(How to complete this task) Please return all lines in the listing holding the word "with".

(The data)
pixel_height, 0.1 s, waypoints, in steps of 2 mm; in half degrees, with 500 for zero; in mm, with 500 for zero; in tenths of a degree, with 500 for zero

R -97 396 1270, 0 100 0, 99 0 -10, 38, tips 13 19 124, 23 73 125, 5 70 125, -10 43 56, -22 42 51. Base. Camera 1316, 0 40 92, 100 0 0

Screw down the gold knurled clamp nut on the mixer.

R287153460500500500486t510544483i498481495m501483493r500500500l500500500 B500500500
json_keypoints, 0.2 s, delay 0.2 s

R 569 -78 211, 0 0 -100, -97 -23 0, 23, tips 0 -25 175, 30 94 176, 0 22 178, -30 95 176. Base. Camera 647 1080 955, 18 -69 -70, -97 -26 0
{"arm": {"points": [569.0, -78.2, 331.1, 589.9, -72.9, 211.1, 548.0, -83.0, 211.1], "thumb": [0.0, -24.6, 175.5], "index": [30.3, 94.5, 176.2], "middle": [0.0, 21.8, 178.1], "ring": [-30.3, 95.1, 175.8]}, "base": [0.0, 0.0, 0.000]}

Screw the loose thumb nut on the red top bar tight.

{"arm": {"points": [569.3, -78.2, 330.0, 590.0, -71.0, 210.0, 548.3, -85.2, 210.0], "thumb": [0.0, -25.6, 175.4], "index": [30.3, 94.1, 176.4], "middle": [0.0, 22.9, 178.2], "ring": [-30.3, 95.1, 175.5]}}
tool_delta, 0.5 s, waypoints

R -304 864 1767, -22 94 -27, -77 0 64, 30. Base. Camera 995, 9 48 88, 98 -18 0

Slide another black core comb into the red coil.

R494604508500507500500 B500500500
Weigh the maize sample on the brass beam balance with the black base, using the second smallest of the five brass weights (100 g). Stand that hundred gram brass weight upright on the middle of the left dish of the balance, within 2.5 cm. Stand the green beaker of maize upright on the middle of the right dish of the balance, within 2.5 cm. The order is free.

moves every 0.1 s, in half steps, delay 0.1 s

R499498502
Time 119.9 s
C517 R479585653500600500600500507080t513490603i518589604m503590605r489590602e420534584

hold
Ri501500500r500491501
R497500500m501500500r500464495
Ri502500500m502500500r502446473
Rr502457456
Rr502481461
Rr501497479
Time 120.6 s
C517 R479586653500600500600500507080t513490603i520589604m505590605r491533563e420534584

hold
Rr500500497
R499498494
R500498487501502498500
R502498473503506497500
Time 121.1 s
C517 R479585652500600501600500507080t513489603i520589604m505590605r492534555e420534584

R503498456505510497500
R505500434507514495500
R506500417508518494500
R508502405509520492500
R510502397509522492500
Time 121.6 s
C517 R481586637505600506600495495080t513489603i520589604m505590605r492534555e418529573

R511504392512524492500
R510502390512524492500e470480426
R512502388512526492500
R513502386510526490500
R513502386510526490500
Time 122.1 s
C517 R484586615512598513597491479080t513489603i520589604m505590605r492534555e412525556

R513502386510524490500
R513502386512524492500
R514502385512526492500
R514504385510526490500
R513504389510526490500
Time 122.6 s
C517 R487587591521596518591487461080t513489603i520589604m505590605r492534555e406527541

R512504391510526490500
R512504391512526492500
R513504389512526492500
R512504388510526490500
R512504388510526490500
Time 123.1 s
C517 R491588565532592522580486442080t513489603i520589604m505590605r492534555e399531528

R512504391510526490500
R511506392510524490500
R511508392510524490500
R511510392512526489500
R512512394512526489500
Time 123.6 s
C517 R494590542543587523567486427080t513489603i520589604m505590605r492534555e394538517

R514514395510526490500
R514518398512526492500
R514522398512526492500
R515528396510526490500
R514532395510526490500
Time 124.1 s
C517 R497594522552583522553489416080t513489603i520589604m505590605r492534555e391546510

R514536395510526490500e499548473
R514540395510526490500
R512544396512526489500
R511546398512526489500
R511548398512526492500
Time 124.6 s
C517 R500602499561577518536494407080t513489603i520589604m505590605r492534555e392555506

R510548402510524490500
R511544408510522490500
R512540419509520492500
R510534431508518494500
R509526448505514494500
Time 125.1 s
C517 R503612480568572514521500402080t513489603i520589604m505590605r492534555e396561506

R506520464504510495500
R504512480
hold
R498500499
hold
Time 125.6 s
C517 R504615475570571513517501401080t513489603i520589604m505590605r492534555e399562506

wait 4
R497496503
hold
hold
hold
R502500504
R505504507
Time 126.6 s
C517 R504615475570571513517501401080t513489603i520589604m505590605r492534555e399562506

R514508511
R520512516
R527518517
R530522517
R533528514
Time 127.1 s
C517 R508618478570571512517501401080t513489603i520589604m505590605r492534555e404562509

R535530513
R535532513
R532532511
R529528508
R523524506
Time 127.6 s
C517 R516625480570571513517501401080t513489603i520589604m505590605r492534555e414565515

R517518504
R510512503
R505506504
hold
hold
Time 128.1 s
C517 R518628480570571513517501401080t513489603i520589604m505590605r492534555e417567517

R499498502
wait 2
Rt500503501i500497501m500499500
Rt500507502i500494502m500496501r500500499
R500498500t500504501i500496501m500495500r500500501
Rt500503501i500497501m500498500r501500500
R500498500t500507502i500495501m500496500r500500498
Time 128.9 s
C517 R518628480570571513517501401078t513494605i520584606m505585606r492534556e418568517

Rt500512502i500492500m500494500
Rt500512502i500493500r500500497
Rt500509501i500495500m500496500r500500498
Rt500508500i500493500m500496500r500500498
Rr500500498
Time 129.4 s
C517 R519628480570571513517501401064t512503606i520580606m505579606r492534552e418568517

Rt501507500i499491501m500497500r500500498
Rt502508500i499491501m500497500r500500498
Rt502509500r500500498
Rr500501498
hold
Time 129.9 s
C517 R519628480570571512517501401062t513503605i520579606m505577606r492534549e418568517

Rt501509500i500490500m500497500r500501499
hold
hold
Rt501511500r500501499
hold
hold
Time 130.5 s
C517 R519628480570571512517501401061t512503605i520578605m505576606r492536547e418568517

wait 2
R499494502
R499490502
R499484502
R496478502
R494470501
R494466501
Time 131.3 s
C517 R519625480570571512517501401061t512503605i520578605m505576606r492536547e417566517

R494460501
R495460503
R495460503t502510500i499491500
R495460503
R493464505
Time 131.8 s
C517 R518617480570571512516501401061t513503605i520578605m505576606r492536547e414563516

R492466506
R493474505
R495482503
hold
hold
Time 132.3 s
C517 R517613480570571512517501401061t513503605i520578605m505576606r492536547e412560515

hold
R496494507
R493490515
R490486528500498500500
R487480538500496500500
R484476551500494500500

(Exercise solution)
pixel_height, 0.1 s, waypoints, in steps of 2 mm; in half degrees, with 500 for zero; in mm, with 500 for zero; in tenths of a degree, with 500 for zero
Weigh the maize sample on the brass beam balance with the black base, using the second smallest of the five brass weights (100 g). Stand that hundred gram brass weight upright on the middle of the left dish of the balance, within 2.5 cm. Stand the green beaker of maize upright on the middle of the right dish of the balance, within 2.5 cm. The order is free.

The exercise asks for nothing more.